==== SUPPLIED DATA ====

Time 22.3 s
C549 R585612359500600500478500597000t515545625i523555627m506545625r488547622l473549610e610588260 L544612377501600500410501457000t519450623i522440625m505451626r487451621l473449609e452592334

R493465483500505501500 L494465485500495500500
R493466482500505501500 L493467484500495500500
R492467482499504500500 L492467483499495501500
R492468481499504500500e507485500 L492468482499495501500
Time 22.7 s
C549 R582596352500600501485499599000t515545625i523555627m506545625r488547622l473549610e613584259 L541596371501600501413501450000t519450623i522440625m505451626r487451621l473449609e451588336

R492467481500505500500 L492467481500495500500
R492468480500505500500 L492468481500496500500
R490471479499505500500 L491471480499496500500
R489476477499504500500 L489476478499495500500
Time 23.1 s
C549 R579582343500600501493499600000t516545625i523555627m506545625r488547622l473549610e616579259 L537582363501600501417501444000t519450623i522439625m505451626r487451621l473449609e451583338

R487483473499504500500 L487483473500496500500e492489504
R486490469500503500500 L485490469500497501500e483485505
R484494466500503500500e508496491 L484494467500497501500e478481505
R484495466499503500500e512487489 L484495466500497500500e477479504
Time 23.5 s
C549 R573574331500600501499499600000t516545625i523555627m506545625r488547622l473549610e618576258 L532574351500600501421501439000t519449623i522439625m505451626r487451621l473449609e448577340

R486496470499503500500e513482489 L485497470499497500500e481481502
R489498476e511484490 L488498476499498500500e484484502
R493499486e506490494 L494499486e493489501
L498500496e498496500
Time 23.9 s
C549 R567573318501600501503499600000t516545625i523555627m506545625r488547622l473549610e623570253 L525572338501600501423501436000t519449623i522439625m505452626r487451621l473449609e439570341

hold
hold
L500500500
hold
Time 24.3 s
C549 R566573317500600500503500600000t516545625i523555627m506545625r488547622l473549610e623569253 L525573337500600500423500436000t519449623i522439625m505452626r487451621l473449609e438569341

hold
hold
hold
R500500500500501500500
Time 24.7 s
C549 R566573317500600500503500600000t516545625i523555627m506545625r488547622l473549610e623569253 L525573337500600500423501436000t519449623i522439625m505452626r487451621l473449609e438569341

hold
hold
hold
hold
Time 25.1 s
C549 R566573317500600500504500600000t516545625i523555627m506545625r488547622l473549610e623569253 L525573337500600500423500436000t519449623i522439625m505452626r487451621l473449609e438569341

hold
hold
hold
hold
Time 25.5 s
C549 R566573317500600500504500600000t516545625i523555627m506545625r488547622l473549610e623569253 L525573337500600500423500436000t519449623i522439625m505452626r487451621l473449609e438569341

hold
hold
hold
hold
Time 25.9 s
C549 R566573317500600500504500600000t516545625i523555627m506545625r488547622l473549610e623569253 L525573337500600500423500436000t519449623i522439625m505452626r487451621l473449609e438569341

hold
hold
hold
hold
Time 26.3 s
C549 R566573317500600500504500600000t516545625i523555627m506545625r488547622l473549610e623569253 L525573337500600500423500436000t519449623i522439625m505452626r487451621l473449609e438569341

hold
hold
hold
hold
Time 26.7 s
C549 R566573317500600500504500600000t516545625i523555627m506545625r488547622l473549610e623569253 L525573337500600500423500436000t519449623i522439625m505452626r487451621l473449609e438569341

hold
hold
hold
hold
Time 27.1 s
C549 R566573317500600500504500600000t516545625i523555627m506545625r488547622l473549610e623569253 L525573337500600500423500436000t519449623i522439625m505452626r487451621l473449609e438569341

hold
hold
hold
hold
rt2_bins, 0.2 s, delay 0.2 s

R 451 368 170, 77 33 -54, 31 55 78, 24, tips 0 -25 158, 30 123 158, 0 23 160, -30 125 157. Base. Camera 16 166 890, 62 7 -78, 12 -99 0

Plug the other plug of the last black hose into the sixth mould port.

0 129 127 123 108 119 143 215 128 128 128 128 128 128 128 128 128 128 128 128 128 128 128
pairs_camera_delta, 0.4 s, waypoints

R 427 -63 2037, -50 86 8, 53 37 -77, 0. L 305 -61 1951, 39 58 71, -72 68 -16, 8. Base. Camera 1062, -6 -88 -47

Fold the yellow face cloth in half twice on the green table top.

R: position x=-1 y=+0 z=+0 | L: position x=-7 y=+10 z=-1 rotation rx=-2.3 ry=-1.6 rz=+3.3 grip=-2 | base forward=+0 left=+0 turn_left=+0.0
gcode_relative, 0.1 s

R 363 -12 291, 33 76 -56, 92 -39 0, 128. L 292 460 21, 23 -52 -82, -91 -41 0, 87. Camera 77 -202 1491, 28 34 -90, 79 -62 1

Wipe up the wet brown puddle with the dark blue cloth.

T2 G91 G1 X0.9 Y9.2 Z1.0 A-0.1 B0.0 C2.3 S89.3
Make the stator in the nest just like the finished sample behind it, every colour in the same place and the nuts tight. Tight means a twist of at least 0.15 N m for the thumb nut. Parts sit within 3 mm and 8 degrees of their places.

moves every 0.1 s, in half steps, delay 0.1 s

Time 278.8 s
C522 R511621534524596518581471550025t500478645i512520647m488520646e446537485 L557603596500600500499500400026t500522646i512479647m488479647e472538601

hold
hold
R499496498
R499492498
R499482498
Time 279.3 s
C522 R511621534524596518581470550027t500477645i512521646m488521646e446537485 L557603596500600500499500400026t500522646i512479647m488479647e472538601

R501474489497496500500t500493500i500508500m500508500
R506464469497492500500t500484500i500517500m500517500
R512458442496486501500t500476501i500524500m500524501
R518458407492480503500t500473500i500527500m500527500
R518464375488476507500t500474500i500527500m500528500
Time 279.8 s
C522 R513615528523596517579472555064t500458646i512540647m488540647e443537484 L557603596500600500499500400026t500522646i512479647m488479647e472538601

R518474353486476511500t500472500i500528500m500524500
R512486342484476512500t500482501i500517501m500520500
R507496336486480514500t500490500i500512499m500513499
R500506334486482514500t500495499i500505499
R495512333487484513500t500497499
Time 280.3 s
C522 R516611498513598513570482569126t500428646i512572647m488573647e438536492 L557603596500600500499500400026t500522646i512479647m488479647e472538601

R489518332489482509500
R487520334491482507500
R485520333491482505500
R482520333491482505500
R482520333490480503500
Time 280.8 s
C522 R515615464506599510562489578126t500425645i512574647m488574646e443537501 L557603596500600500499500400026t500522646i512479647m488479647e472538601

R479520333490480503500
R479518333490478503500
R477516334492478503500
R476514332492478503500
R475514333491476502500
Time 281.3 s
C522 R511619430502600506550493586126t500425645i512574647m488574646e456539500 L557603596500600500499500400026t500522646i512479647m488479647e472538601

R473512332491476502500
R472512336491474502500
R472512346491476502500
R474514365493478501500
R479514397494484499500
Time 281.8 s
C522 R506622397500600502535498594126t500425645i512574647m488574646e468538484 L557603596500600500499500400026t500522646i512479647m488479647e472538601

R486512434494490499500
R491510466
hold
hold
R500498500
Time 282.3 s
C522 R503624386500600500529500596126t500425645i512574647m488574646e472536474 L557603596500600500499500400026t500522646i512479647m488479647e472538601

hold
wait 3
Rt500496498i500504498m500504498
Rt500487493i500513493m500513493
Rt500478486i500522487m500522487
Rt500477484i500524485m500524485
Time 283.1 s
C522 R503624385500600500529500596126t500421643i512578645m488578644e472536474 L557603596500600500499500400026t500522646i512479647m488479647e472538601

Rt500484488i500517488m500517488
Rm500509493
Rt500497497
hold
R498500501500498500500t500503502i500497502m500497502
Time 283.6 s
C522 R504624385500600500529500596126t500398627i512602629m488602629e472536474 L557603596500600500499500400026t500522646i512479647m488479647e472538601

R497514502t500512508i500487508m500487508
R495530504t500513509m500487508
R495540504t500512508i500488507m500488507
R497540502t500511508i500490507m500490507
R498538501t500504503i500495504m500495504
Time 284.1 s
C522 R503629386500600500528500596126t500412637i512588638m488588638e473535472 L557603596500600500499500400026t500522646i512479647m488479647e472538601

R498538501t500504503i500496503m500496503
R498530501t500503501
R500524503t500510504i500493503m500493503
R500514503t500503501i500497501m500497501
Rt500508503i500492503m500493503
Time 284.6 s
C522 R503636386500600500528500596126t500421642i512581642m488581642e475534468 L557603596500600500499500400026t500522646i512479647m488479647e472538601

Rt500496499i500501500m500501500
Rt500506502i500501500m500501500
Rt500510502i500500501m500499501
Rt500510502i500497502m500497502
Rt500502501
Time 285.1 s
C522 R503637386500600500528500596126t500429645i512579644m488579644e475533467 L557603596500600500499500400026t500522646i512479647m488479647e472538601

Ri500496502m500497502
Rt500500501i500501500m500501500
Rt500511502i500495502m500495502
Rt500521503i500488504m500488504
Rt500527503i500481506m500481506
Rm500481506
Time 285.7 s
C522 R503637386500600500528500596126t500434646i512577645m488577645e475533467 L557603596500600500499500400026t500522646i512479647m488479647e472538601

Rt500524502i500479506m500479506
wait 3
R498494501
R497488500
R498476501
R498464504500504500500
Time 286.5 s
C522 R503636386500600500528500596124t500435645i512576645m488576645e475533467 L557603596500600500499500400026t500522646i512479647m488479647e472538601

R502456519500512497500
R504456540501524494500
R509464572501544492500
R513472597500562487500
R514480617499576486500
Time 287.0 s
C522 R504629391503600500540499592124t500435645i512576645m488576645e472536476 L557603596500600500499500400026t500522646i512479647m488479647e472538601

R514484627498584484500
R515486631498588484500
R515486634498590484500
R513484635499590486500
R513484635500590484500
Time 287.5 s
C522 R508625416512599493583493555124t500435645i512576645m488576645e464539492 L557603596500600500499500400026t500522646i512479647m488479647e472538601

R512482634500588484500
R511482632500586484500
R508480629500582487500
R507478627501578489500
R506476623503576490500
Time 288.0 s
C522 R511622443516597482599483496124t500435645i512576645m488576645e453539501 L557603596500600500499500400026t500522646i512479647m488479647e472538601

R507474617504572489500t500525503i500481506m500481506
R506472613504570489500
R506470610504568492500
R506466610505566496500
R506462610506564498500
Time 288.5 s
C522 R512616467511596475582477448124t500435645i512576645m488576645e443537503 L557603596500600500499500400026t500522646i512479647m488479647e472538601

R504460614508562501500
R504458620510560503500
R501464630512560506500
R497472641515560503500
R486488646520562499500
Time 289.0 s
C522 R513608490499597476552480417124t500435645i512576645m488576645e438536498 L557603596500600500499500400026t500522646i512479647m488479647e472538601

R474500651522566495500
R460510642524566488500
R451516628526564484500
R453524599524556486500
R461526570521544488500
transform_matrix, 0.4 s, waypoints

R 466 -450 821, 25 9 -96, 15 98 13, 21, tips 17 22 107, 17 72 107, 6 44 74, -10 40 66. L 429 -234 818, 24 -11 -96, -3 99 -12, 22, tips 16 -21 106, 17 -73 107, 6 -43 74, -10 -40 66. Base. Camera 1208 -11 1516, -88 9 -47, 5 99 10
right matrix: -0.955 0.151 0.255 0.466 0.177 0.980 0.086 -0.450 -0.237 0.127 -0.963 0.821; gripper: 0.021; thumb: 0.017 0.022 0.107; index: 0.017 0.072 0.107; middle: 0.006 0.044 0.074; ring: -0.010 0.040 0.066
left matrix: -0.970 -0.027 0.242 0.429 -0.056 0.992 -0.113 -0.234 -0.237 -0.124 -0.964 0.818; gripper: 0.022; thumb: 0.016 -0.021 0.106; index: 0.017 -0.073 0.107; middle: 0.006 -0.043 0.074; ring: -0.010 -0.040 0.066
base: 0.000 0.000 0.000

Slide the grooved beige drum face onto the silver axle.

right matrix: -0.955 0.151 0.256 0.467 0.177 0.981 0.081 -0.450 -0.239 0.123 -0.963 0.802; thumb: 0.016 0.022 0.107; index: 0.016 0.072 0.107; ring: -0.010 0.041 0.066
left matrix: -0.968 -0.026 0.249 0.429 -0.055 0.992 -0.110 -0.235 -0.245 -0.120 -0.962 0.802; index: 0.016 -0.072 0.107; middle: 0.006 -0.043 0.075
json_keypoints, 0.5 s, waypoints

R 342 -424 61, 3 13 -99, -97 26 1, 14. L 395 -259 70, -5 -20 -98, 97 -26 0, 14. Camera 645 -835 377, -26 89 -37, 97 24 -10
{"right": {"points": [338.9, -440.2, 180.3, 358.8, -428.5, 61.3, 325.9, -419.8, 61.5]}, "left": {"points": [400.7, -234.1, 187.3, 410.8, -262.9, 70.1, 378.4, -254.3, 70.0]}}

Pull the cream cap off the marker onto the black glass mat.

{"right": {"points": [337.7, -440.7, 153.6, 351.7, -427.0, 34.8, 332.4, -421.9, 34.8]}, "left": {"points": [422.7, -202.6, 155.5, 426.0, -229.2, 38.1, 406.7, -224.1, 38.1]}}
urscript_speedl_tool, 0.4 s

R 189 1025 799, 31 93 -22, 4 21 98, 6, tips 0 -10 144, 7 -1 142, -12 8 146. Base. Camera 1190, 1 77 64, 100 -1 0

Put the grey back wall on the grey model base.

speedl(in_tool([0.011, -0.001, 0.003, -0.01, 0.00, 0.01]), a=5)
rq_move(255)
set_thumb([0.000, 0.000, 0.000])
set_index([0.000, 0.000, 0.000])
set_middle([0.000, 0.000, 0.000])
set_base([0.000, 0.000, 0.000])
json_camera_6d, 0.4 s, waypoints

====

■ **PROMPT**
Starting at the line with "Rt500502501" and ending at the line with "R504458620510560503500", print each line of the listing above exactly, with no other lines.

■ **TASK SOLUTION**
Rt500502501
Time 285.1 s
C522 R503637386500600500528500596126t500429645i512579644m488579644e475533467 L557603596500600500499500400026t500522646i512479647m488479647e472538601

Ri500496502m500497502
Rt500500501i500501500m500501500
Rt500511502i500495502m500495502
Rt500521503i500488504m500488504
Rt500527503i500481506m500481506
Rm500481506
Time 285.7 s
C522 R503637386500600500528500596126t500434646i512577645m488577645e475533467 L557603596500600500499500400026t500522646i512479647m488479647e472538601

Rt500524502i500479506m500479506
wait 3
R498494501
R497488500
R498476501
R498464504500504500500
Time 286.5 s
C522 R503636386500600500528500596124t500435645i512576645m488576645e475533467 L557603596500600500499500400026t500522646i512479647m488479647e472538601

R502456519500512497500
R504456540501524494500
R509464572501544492500
R513472597500562487500
R514480617499576486500
Time 287.0 s
C522 R504629391503600500540499592124t500435645i512576645m488576645e472536476 L557603596500600500499500400026t500522646i512479647m488479647e472538601

R514484627498584484500
R515486631498588484500
R515486634498590484500
R513484635499590486500
R513484635500590484500
Time 287.5 s
C522 R508625416512599493583493555124t500435645i512576645m488576645e464539492 L557603596500600500499500400026t500522646i512479647m488479647e472538601

R512482634500588484500
R511482632500586484500
R508480629500582487500
R507478627501578489500
R506476623503576490500
Time 288.0 s
C522 R511622443516597482599483496124t500435645i512576645m488576645e453539501 L557603596500600500499500400026t500522646i512479647m488479647e472538601

R507474617504572489500t500525503i500481506m500481506
R506472613504570489500
R506470610504568492500
R506466610505566496500
R506462610506564498500
Time 288.5 s
C522 R512616467511596475582477448124t500435645i512576645m488576645e443537503 L557603596500600500499500400026t500522646i512479647m488479647e472538601

R504460614508562501500
R504458620510560503500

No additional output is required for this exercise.